Another economist remained skeptical the budget would give Italy the firepower to return to growth, even if it was implemented.
"After winning an important political battle to remain in office, Mr Letta now faces a much more difficult challenge: approving a budget which helps foster much-needed growth yet maintains fiscal discipline," according to Nicholas Spiro, head of Spiro Sovereign Strategy, who told CNBC that the budgetary room for maneuver in Italy was insufficient to provide the kind of stimulus needed for a meaningful cut in labor costs.
"Despite having one of the lowest headline budget deficits in the euro zone - and a primary surplus to boot - Italy is severely constrained by its crushing public debt burden," he added.

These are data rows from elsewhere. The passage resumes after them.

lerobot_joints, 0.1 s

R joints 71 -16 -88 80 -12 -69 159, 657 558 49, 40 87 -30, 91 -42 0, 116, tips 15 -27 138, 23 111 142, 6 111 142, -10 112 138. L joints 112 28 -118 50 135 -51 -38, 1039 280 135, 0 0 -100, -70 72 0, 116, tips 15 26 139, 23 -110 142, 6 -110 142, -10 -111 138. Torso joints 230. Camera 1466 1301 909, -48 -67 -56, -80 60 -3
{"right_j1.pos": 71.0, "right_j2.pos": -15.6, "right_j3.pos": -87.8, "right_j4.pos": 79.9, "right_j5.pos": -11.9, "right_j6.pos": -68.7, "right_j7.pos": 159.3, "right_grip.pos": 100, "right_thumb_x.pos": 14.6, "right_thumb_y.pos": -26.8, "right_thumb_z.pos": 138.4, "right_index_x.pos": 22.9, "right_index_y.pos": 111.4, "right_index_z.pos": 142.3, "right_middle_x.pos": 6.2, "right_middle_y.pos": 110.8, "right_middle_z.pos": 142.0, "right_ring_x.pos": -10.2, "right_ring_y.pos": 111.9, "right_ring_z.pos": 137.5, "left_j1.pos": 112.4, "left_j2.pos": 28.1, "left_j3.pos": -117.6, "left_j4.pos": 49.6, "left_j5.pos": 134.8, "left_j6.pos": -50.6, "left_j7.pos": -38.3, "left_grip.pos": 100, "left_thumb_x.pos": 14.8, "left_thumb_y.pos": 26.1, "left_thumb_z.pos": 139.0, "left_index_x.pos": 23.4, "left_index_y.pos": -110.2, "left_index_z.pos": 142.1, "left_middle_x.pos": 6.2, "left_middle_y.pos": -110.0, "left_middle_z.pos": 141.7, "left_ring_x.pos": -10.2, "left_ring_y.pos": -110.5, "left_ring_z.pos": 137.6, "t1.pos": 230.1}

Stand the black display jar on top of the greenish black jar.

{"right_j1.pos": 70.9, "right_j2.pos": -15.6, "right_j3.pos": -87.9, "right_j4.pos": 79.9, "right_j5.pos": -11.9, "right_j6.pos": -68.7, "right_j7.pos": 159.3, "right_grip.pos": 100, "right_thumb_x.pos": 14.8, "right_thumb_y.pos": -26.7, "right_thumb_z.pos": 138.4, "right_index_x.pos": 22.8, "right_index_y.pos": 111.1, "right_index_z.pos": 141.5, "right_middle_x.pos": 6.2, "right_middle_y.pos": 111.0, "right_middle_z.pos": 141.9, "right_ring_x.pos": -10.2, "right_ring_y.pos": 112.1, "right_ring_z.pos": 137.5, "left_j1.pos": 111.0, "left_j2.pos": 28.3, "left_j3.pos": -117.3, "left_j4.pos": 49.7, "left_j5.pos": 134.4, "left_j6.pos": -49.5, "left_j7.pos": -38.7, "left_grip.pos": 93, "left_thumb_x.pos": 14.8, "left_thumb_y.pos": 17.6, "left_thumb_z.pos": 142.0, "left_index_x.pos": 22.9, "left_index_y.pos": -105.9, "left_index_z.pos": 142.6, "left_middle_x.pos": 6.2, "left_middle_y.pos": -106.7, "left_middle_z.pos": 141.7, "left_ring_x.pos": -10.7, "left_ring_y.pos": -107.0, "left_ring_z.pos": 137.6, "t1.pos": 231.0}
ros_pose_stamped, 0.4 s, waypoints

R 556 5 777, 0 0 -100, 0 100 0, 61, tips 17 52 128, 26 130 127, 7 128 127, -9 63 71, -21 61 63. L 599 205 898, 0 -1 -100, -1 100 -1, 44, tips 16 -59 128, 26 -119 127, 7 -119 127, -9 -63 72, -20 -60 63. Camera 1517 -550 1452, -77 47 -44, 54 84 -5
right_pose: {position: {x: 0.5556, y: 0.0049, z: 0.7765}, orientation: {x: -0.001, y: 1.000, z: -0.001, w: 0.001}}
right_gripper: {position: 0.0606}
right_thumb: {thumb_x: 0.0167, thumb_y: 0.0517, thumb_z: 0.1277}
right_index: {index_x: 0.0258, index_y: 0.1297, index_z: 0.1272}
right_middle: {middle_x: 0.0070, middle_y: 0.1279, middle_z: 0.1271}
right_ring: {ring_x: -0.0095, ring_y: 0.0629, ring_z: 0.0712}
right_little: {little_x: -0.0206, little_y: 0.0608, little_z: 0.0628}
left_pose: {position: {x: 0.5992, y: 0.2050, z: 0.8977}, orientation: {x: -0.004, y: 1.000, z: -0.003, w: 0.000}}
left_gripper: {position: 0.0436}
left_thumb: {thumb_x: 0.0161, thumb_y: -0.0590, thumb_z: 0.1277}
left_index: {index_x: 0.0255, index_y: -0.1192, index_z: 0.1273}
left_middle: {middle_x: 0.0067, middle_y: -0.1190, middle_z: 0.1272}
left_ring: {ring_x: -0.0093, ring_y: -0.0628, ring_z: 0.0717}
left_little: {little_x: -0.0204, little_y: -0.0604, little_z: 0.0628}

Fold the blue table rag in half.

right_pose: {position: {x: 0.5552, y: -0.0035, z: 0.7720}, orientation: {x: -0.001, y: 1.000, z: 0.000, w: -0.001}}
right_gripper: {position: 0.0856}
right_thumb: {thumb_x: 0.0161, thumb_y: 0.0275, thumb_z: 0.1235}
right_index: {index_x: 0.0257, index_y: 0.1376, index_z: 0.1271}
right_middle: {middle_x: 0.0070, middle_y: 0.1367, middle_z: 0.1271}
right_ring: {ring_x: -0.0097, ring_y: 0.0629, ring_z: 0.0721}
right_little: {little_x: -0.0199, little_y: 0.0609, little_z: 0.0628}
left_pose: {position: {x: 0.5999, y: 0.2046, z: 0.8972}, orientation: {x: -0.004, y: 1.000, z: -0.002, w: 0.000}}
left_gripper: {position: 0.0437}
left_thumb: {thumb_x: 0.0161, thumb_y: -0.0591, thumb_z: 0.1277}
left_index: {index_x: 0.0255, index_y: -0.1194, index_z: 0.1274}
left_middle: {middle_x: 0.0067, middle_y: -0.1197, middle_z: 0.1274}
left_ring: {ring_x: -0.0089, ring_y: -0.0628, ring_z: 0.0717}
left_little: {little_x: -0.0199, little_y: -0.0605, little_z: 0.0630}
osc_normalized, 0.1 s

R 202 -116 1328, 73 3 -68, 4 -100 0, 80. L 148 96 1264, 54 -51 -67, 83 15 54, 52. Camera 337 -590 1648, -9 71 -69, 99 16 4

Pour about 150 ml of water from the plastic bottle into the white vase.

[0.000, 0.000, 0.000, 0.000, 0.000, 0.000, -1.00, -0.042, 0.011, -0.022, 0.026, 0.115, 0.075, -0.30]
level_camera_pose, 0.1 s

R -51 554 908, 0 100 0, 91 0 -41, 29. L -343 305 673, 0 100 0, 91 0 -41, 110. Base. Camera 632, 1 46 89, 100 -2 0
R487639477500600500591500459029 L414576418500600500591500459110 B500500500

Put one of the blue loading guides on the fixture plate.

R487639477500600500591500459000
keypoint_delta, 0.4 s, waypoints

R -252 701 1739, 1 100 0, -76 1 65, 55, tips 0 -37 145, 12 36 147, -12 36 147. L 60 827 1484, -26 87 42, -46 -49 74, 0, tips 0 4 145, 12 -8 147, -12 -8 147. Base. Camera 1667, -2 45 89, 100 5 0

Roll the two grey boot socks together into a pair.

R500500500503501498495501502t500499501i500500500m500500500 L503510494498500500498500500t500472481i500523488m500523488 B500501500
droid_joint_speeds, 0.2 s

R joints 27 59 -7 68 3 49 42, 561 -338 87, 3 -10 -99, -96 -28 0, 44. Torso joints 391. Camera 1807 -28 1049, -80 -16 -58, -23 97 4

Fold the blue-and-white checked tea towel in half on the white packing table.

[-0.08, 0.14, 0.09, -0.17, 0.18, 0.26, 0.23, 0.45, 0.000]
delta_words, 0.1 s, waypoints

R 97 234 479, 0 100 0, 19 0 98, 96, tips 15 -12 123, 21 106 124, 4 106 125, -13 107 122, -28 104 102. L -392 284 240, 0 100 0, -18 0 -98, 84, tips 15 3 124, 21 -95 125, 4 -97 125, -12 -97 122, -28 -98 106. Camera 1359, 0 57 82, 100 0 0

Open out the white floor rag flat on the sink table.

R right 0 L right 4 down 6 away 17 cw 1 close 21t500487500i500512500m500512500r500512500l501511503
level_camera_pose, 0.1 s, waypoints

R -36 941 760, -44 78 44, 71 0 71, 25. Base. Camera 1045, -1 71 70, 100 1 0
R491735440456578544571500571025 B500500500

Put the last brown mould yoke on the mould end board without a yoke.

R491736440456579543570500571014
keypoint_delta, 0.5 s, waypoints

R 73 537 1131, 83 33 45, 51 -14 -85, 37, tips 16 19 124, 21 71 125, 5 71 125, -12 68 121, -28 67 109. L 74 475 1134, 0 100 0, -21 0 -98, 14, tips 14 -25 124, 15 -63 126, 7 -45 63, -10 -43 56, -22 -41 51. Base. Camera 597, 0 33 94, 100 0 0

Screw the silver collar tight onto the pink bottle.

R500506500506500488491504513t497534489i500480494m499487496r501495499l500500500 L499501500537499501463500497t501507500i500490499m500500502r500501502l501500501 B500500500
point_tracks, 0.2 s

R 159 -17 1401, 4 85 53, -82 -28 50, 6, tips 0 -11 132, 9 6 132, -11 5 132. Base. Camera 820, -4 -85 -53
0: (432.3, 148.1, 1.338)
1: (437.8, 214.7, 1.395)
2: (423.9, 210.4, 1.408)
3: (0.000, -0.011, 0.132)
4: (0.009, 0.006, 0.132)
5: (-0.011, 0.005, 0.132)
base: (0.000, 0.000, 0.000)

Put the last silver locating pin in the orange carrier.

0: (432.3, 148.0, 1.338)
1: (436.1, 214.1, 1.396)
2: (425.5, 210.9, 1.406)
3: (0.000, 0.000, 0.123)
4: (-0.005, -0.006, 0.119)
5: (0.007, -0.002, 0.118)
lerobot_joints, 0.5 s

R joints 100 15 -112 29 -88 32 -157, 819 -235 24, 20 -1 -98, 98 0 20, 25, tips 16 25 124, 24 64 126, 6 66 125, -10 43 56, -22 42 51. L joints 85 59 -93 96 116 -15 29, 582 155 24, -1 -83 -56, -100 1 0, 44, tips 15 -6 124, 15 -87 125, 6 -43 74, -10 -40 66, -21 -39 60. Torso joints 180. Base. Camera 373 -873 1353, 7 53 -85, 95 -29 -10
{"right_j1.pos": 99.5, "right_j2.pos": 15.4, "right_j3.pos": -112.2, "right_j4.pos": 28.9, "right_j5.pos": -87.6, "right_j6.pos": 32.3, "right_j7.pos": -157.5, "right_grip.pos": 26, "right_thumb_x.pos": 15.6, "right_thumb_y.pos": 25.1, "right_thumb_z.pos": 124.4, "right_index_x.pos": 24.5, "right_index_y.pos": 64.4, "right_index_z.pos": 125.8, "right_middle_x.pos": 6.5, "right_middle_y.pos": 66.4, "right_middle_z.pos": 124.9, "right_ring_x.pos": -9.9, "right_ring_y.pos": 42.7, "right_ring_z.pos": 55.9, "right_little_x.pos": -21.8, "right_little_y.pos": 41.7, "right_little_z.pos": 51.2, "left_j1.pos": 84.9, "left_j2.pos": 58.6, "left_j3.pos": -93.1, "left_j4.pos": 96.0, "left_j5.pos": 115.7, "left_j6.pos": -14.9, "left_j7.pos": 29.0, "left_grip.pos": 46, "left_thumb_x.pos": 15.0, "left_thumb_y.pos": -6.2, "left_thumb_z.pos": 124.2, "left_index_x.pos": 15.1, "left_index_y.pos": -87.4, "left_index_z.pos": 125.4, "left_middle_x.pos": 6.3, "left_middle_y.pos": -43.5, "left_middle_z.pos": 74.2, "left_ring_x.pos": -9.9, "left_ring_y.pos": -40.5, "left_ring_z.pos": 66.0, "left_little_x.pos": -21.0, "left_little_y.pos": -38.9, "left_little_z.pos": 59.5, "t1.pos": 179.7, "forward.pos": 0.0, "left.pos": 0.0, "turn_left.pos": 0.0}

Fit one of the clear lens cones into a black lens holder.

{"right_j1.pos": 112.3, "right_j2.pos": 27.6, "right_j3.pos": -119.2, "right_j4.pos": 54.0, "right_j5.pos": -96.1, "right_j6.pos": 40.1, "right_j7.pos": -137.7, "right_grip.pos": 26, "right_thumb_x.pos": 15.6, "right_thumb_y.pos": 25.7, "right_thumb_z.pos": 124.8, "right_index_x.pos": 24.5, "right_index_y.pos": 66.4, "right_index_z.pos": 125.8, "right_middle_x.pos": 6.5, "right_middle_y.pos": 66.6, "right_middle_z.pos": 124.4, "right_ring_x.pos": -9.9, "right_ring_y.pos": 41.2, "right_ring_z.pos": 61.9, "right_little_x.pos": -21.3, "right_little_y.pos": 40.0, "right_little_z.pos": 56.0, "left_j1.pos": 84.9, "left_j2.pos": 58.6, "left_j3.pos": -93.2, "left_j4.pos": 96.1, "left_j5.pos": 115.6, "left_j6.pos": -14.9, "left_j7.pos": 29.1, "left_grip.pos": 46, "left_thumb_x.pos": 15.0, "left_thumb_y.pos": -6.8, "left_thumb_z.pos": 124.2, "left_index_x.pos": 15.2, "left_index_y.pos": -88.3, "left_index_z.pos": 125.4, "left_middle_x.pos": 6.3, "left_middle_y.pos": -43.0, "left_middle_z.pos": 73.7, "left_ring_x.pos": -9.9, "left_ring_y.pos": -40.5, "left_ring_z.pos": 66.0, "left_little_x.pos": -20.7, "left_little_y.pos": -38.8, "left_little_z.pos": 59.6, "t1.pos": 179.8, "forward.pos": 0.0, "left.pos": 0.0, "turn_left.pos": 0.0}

Spiro forecast that disagreements over fiscal policy, "the biggest bone of contention between the PdL and the government," were likely to persist, a concern echoed by another market analyst and political expert.
Giovanni Orsina, professor of Italian history at the Luiss-Guido Carli University in Rome and author of a book called "Berlusconism," told CNBC that while Italy should indeed "seriously cut public expenditure," it remained to be seen how and where the coalition government would implement spending cuts.
What was sure, Orsina added, was that Italy was not looking forward to "a quiet political period" in the coming debate over the budget.
"What is certain is that the government needs to make cuts and for Italy to return to growth, some people in Italy will be very badly hurt by this, there's no escaping that. You can't return to growth without cutting services but we have to wait and see where those cuts will be made."